There is limited evidence on the effect of DM co-morbidity in those undergoing treatment for MDR-TB. We report post-hoc analyses of participants from the STREAM Clinical Trial (Stage 1 and 2 combined). Participants who self-reported diabetes, had random blood glucose ≥200mg/dl at baseline, or reported taking concomitant medication for diabetes were classified as the DM group. In total, 896 (n=84 DM, n=812 non-DM) and 976 (n=87 DM, n=889 non-DM) participants were included respectively in the efficacy and safety analyses reported here. Summary statistics for efficacy and safety outcomes were calculated. Hazard ratios (HR) for time-to-event outcomes were estimated using Cox-proportional hazard models. Compared to the non-DM group, the DM group were significantly older, more likely to be male and had a higher BMI. The DM group experienced a significantly higher proportion of serious adverse events (SAEs) (41% vs. 22%, p<0.001) but was comparable to the non-DM group on all other safety (grade 3-5 adverse events, deaths, unscheduled visits) as well as all efficacy parameters (proportion with unfavourable outcome, proportion FoR, time to FoR and culture conversion) assessed. The STREAM clinical trial experience indicated that it is possible to achieve similar treatment outcomes in people with MDR-TB who have a DM co-morbidity. However, this sub-population experienced more SAEs, underscoring the importance of close monitoring to manage their impact and improve MDR-TB treatment outcomes.
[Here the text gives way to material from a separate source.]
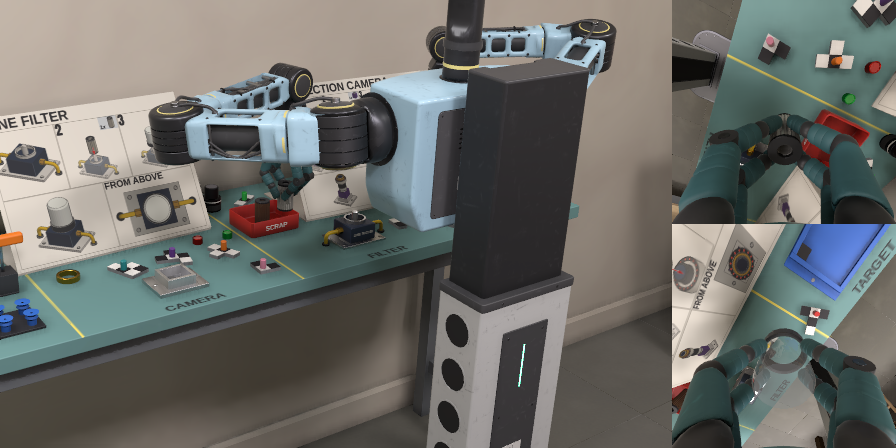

关于耐多药结核病(MDR-TB)治疗患者中糖尿病合并症的影响,证据有限。我们报告了STREAM临床试验(1期和2期合并)参与者的事后分析。自我报告患有糖尿病、基线随机血糖≥200mg/dl或报告正在服用糖尿病伴随药物的参与者被归类为糖尿病组。在此报告的疗效和安全性分析中,分别纳入了896名(n = 84名糖尿病患者,n = 812名非糖尿病患者)和976名(n = 87名糖尿病患者,n = 889名非糖尿病患者)参与者。计算了疗效和安全性结果的汇总统计数据。使用Cox比例风险模型估计事件发生时间结果的风险比(HR)。与非糖尿病组相比,糖尿病组年龄显著更大,男性比例更高,体重指数(BMI)更高。糖尿病组发生严重不良事件(SAE)的比例显著更高(41%对22%,p<0.001),但在所有其他安全性指标(3 - 5级不良事件、死亡、非计划访视)以及所有评估的疗效参数(不良结局比例、失败率比例、达到失败的时间和培养转阴)方面与非糖尿病组相当。STREAM临床试验经验表明,对于合并糖尿病的耐多药结核病患者,有可能实现相似的治疗结果。然而,这一亚组经历了更多的严重不良事件,突出了密切监测以控制其影响并改善耐多药结核病治疗结果的重要性。